So, my body seem to be doing exactly the same this year as it did last year in October. Which is shut down, tell me to shut the h*ll up, calm down and chill out. Which means that I am just as selfdestrectuve this year as I was last year's October. Ok, thankfully I can't drink two bottles of wine anymore, so I can't destroy my liver quite as efficiently. But I am making sure to overconsume tobacco, and give my body as little sleep as possible, as to efficiently selfdestroy from within.
Why don't I learn that my body is no machine? It's in some strange way like I would like to test how much shit my body can take before collapsing, like some sick mind over matter competition...Like I don't know that body wins over mind every time, you can't play tricks for too long on the body! So I try, poison my body, abuse it and not listen to its signals and needs. And to punish me and give me a slap on the wrist my body shuts down, and get's really bloody sick so that all I can do is stay in bed, snotty, achy, moany and poorlittleAnna'y! When will I learn?? Stupid little stubborn 5year old in me that always wants to prove that she is superior to all natural needs and signals...
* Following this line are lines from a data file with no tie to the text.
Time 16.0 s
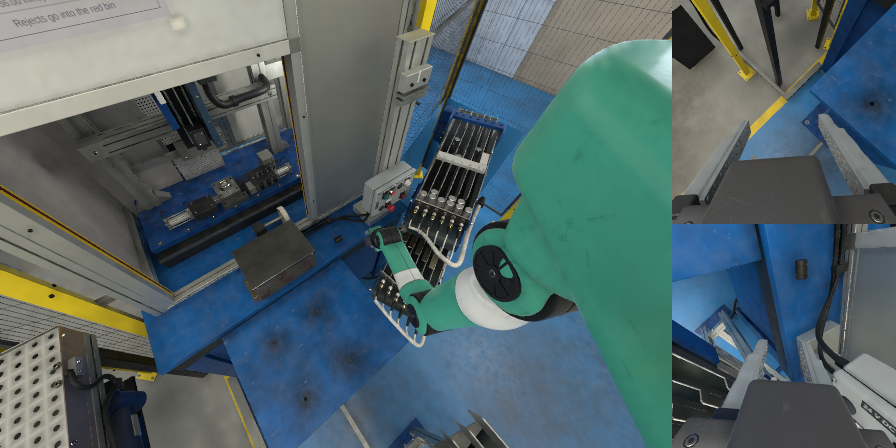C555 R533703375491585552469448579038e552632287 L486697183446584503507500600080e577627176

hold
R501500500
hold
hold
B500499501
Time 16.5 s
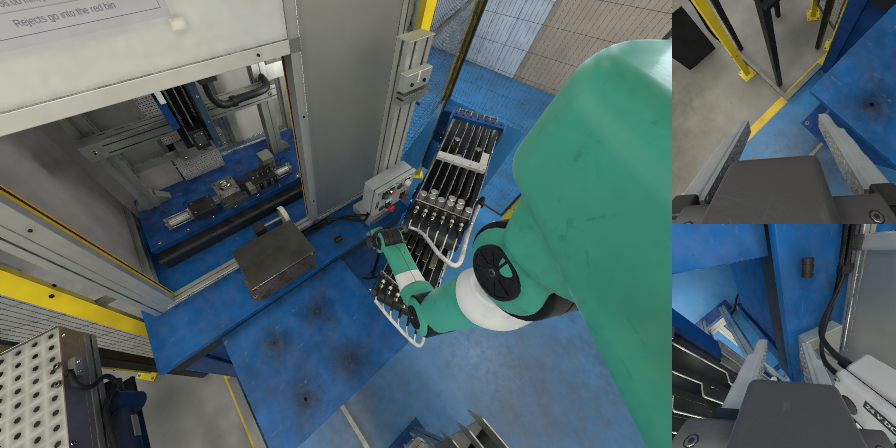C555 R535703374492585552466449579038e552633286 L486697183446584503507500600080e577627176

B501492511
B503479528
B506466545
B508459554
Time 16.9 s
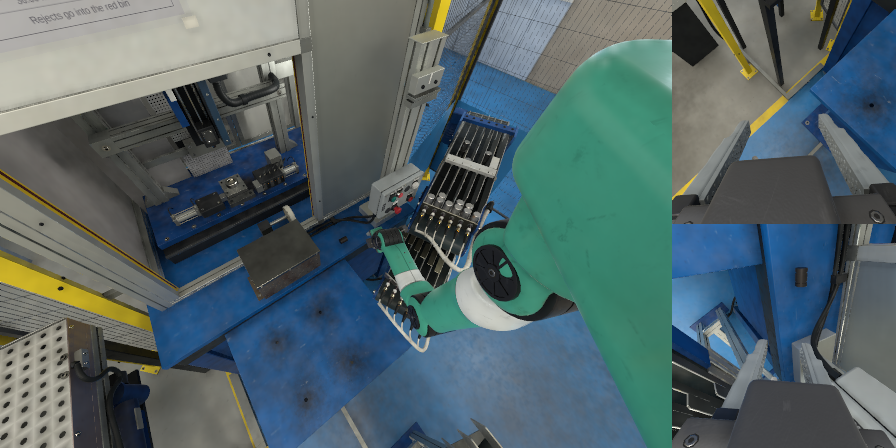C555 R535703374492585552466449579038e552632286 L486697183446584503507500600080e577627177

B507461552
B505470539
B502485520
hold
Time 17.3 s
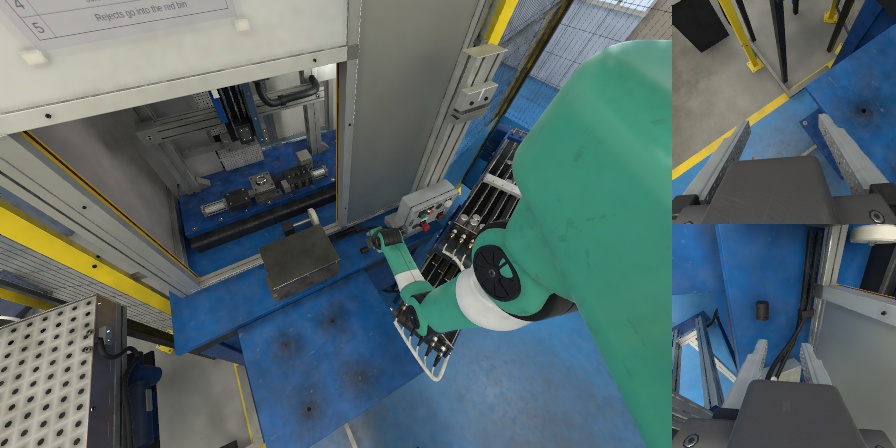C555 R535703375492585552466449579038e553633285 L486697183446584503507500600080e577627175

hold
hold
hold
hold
One good thing about slowing down is that I am talking a lot less (well the last two days or so...or maybe its just today?) and slower, which gives my brain more space to properly form thoughts and ideas. As a result I have started writing LOTS of poetry again! Wonderful! It just started pouring out of me yesterday after Mommo gave me an article about the Arvid Mörne competition 2012 (Arvid Mörne price is an annual finnish literature price for unpublished authors under 30 years. First price is 5000 euros! and this years theme is poetry!), and surprisingly I am really happy with the 3 poems I wrote yesterday! They're both beautiful, quirky and clever. But I can't and won't show them as I want them to be special when being sent off to the competition, unshared. So I am excited. I am hoping that this inspired creativity will stay, cause I have so much emotions and stuff inside to give birth to, and it is better if it gets poured into creativity such as poetry/prose rather than selfdestructivity such as drinking far too much alcohol and trying to escape it all!
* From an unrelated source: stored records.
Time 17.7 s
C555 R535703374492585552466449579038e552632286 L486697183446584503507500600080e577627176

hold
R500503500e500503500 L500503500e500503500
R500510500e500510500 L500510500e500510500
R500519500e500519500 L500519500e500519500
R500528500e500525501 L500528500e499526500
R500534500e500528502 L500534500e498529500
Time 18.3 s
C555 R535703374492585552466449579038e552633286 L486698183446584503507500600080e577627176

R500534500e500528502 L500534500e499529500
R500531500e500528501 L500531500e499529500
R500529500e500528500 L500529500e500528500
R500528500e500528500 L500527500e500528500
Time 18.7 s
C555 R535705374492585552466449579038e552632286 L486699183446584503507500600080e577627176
Otherwise things are...mixed really. I am trying to slowly start to take care of my body again (yes there was once upon a time when I did treat my body like, if not a temple, some sort of disused park that I didnt totally ruin at least..), which includes eating well, sleeping properly, not drinking too much, not smoking too much, doing some form of exercise (oh and yes biking and walking between the sofa and the fridge counts as exercise in my world...) etc etc. I am not promising big massive changes, I don't want to shock my body too much, but little suttle changes. And I'm going to try to force my silly little brain to follow the new regime as well! And not cave in for the first best temptation! Worse come to worse I will start wearing my homemade hand tattoo again (last October I had constantly 'SKÄRPNING!' written in giant black letters on my left hand, which means something like 'get a grip' or 'behave yourself') to force me to see the big fat letters every day and behave accordingly. Truth is only truth in my world when it is put down on paper.
Except that I just want to say a big fat thank you to all the wonderful people in my life who daily are checking in on me, texting me, emailing me, calling me, seeing me for a drink etc etc, YOU ARE ALL BLOODY WONDERFUL and I love you! Thanks for giving me both space to not talk, and space to talk when I need to. Thanks for making me smile and cry and laugh and dance and get inspired! you're all so great and I am so lucky to have you in my life. You know who you are, new and old!
Now Im gonna have some toast and another cuppa, Ave folks!